Early in the evolution of mammals, the first hypercarnivores emerged.

According to a southern California fossil study, the first saber-toothed cat, which is a general term that describes many species of mammals with large canines, lived 27 millions years before cats with such fangs.

Early in the evolution of mammals, the first hypercarnivores emerged.

According to a southern California fossil study, the first saber-toothed cat, which is a general term that describes many species of mammals with large canines, lived 27 millions years before cats with such fangs. The article was published in the journal 'PeerJ. According to the investigators, the lower jaw and its teeth are attributed to a new species carnivore that is about the same size as a wild cat. They have named it 'Diegoaelurus vanvalkenburghae' after the San Diego county in which it was discovered, and Blaire Van Valkenburgh, paleontologist.

Today, it is common to be able to eat only meat. This is also known as hypercarnivore. Tigers do it, polar bears can do it. You may have a hypercarnivore in your home if you have a cat. However, 42 million years ago mammals discovered how to survive on just meat," says Ashley Poust, a San Diego Museum of Natural History researcher whose collection this fossil is.

"Diegoaelurus vanvalkenburghae" is not a feline. It's a machaeroidino mammal, a carnivorous mammal, that lived between 56-34 million years ago in the Eocene. Pedro Castanos, a paleontologist from the Aranzadi Science Society who wasn't involved in the study, says that the first mammals appeared in the Cretaceous at the end of dinosaur age. However, they were still small. Mammals began to diversify only after the great extinction of 66 million years ago.

The authors point out that Machaeroidines, a mysterious group, is not closely related with living carnivores and saber-toothed Tigers. Although all evidence suggests that they could be the ancestors to felines, there is not a clear phylogenetic line. Diegoaelurus vanvalkenburghae, although it is a saber toothed cat, is not one. It is however an early example of a hypercarnivorous predator.

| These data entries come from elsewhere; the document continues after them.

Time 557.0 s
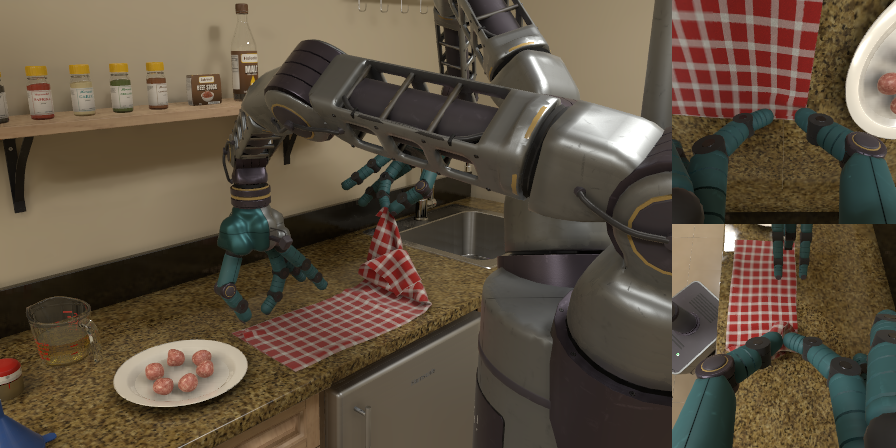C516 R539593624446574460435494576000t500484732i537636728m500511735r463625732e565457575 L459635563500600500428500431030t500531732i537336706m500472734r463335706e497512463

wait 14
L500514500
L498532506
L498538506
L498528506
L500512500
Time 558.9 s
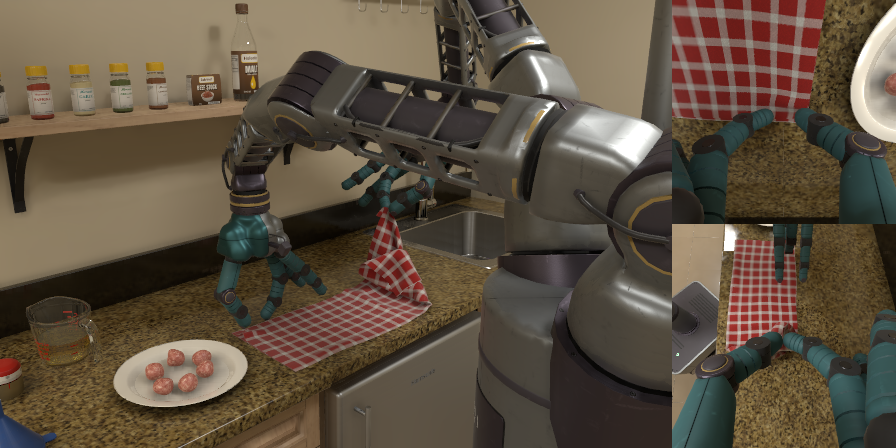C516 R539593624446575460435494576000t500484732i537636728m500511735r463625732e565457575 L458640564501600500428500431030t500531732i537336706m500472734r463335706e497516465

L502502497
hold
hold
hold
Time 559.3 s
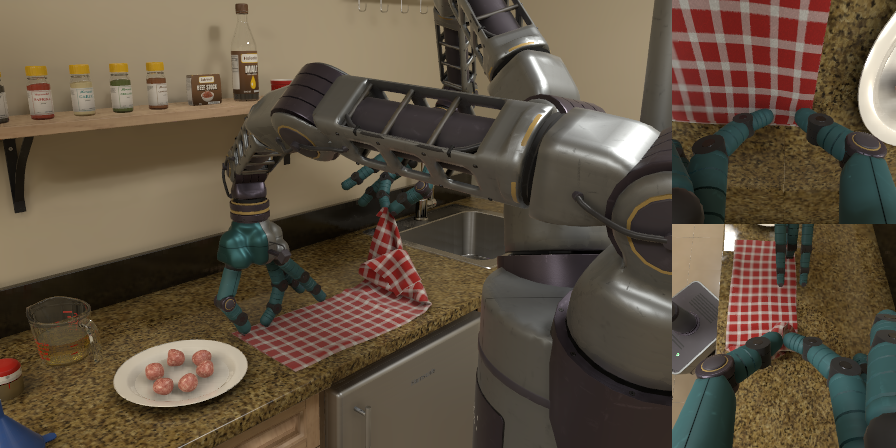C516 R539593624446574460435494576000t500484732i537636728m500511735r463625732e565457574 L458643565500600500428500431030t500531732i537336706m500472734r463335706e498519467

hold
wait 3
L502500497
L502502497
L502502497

Ashley Poust, researcher, with the lower jaws of the new species. Next to a skull from a saber toothed tiger ('Smilodon"), Poust is shown. San Diego Natural History Museum

It is the lower jaw that is most similar to the later saber toothed felines. An expert can see the saber teeth in it. This is according to the Aranzadi Science Society paleontologist. He considers it an exceptional fossil. The true saber-toothed cats were approximately the same size as a lion or tiger and lived between 15 and 10,000 years ago.

Primitive tapirs and small rhinos lived in trees in California's humid, mid-Eocene, where they were pushed further south by tectonic plates movements. Castanos believed that "Diegoaelurus", a predator of small herbivores, was the best choice in this environment.

Poust says that nothing comparable existed in mammals. Poust believes "Diegoaelurus" and its few relatives are the first feline to eat exclusively meat. They have saber teeth in the front, and scissor-shaped molars butchers at the back. Researchers say this animal and its relatives are a type of evolutionary experiment. It represents a first attempt to be a hypercarnivore, which is a lifestyle true cats now follow.